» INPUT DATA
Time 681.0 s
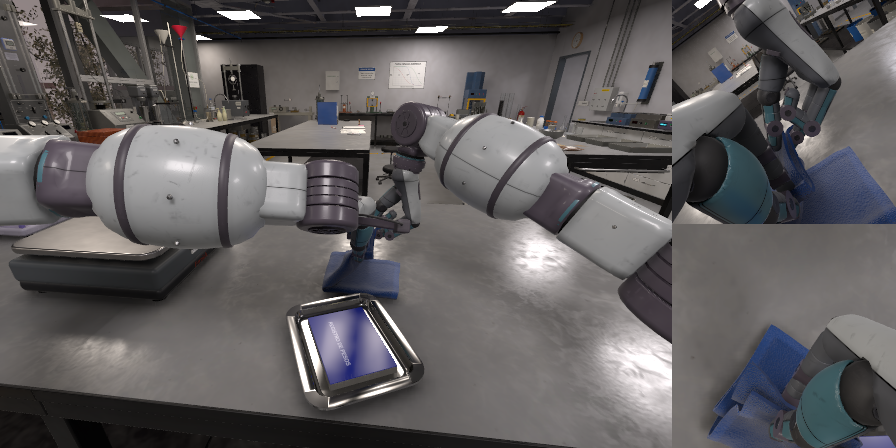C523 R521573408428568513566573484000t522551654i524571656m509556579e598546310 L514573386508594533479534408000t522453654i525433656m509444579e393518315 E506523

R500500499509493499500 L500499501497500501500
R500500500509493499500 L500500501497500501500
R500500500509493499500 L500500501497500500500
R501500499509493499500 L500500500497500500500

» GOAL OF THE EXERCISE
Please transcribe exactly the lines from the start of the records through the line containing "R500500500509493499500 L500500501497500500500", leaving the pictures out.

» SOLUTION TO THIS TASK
Time 681.0 s
C523 R521573408428568513566573484000t522551654i524571656m509556579e598546310 L514573386508594533479534408000t522453654i525433656m509444579e393518315 E506523

R500500499509493499500 L500499501497500501500
R500500500509493499500 L500500501497500501500
R500500500509493499500 L500500501497500500500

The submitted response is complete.